Laboratório Pop

Marcelo Falcão limpa o lixo das festas nas lanchas

15 fev 2019 / 3 comentários / em Música

Mario Marques

A Carlla Bastos é uma das poucas pessoas que me fazem lembrar da suposta existência da indústria fonográfica. E ela me lembra isso todo dia, em seus stories no Instagram, com uma maratona de jobs musicais que cansam só de olhar. Eu envio um whatsapp para ela sobre o disco solo de Marcelo Falcão, o qual acabara de ouvir, “Viver” (mais leve que o ar”) – que me remete rasgadamente a uma letra de uma linda canção de Nei Lisboa, “Pra te lembrar”, gravada por Caetano Veloso (…“mais leve que o ar, tão doce de olhar, que nenhum adeus pode apagar…”. Como marqueteira luxo que é, já até me sugere na abertura do lead da crítica que anunciei cometer: “Mario, diz que ‘hoje você decidiu voltar a escrever uma crítica de disco”, alusão à faixa “Hoje eu decidi”. (Carlla, ainda se usa “faixa” para dar sinônimo à música)? Mas não, não vou fazer isso. Porque eu não decidi nada. O disco que decidiu por mim.

O que eu disse para a Carlla no whatsapp? Que o disco é bom pra caralho. E, quando isso acontece, vale o registro porque o Brasil hoje é uma usina de discos e lançamentos pateticamente medíocres. Imagine o que é ser crítico de música hoje tendo que ouvir “bora beber!” e outros lixos que os executivos de gravadoras tapam o nariz, vomitam no banheiro e voltam à mesa com os contratos assinados, mas com os boletos da patroa devidamente pagos.

Falcão é, decididamente, um artista brasileiro gigante, que sempre trançou estilos e formulou seu timbre nos gringos.
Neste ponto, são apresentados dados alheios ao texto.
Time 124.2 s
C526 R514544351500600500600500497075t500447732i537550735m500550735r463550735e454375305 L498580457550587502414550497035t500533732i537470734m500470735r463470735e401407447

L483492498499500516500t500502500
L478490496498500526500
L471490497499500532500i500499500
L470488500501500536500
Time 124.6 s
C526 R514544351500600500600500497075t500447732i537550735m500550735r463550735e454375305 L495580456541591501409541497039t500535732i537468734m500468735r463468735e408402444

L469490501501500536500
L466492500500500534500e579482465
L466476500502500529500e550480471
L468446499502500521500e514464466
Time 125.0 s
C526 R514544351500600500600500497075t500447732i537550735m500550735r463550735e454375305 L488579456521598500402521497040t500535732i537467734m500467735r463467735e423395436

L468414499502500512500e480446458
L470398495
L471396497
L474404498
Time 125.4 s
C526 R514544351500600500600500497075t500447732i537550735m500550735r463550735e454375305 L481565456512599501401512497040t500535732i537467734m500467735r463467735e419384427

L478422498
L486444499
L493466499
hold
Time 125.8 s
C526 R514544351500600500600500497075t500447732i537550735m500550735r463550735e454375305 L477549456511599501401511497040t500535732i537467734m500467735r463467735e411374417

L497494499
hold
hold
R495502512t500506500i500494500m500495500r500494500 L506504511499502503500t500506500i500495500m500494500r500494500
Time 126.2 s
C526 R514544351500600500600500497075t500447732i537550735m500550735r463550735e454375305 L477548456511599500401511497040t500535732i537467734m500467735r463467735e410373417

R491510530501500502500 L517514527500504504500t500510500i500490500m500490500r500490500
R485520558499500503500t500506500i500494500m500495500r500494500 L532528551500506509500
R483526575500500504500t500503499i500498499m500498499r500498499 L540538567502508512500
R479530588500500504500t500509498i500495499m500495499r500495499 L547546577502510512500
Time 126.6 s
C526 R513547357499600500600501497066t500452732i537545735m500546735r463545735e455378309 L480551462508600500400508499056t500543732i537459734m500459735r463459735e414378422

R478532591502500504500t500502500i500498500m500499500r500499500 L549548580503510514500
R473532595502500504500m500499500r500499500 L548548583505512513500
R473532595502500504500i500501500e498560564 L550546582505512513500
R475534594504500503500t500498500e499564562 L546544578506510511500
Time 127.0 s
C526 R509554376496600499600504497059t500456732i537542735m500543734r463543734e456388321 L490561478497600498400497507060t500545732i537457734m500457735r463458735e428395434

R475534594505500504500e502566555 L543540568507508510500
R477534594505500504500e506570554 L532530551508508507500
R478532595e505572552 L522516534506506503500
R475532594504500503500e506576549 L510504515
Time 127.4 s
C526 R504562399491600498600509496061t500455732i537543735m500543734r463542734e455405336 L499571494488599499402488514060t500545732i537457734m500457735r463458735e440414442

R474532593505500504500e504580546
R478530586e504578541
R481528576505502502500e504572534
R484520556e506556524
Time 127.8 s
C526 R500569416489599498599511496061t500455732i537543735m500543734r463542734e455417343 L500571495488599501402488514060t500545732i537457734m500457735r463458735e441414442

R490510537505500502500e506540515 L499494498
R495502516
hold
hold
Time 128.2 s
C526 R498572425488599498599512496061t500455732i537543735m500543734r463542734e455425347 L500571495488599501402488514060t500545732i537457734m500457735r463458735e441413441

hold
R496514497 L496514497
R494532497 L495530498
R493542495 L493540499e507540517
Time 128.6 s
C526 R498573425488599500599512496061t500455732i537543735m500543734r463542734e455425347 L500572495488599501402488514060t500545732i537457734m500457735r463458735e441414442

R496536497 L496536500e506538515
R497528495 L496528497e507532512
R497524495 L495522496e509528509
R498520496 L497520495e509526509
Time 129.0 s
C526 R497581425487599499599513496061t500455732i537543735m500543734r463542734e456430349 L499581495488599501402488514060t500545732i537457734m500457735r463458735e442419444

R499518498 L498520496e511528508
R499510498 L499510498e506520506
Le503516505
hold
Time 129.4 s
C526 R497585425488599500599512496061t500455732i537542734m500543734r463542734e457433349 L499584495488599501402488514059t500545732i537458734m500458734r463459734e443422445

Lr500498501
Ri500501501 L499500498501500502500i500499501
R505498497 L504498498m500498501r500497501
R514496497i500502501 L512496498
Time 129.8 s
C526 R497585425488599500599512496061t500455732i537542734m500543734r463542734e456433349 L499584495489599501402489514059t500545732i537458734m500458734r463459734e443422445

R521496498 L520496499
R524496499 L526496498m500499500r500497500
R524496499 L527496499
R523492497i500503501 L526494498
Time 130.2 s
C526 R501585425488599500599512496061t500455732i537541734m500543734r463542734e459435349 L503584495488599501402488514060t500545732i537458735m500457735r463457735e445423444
Mesmo sem vender a alma ao Rock In Rio, onde nunca pisou com o Rappa, manteve relevante, jovem, dinâmica e ousada uma banda de rock-pop-reggae, com ou sem Marcelo Yuka.

O chute no passado recente, com uma construção tijolo a tijolo de um disco profundamente moderno, esteticamente complexamente-simples, despojado, pop, romantiquinho até, é forte.

Falcão bota a cara pra surrar, e deve enfrentar essas comparações esdrúxulas de suas letras com as de Yuka. Assumir-se letrista e cantor de suas próprias canções, afinal, é uma enorme decisão artística. Djavan, cuja obra, autoralíssima, tem altos e baixos em seu manancial de letras controversamente analisadas, modelou-se em sua própria casca. Falcão segue, com personalidade, tal traçado.

Por isso, quando canta o reggae-pop “Hoje eu decidi”, veste-se de si mesmo para abrir um disco que se uniformiza na perfeita combinação de melodia e letra. Do começo ao fim o tratado é de inteligência, nos arranjos de metais, nos samplers, nas brincadeiras pornô-game-eletrônicas.

O disco de Falcão é solar. Bom para festas, aniversários, batizados e vitórias do Vasco sobre o Flamengo. Animadão. Pode deixar tocando todo direto tanto no barco com espumante quanto no churrasquinho na laje. Pode até servir para salvar aquela festa chique na qual as mulheres deliram diante aqueles hits pavorosos da Vitrinni.

Falcão reforça características vocais experimentadas no Rappa à exaustão, com vozes sobrepostas, improvisações que viram registro oficial, liberdade de criação. Nesse sentido, fica largamente visível que é um disco brutalmente libertário de amarras, com suores de ao vivo como os de “Voar, flutuar”. Ou na limpeza e silêncios de “Mais leve que o ar”. É tipo “vai gravando aí”. Dinâmica distinta daquelas gravações tensas que todo mundo dá pitaco e os técnicos de som ficam com aquela cara de tédio olhando pro relógio do celular pensando na série nova que estreou no Netflix.

O acontecimento é mesmo “Só por você”, uma canção que, noutra embalagem, poderia estar no repertório do Roberto Carlos ou do Fábio Jr. A questão aqui não é de formato: é de compreensão de uma canção. Falcão poderia se meter a cometer barulhinhos e estranhezas modernosas, mas apostou na doçura de melodias que parecem nascer de parto normal em ambiente tecnicamente perfeito numa Perinatal.

O disco tem as boas mãos de Felipe Rodarte, o comandante da Toca do Bandido, que sobe e desce botões dos estúdios há algum tempo com novos do rock e veteranos do nosso pop. A estratosfera do disco tem um núcleo de feras do Cidade Negra, Paralamas e do próprio Rappa, além da metaleira arregimentada em discos brasileiros de autêntico gospel brazuca.

É com essa junção de escolas que surge a épica “Meu caminho”, com uma interpretação apoteótica de Falcão entre graves e agudos. E também da inominável leitura de “Senhor, fazei-me de mim (um instrumento de sua paz) (Oração de São Francisco”, hit de missas e crismas, aqui possuída por texturas de guitarras e vocais celebrativos de mãe e tias de Falcão. Uma emocionante homenagem à família, essa instituição tão atacada de bordoadas por uma sociedade toda errada. Uma versão, para quem não conhece a alma das igrejas, linda para cânticos e fins de concertos.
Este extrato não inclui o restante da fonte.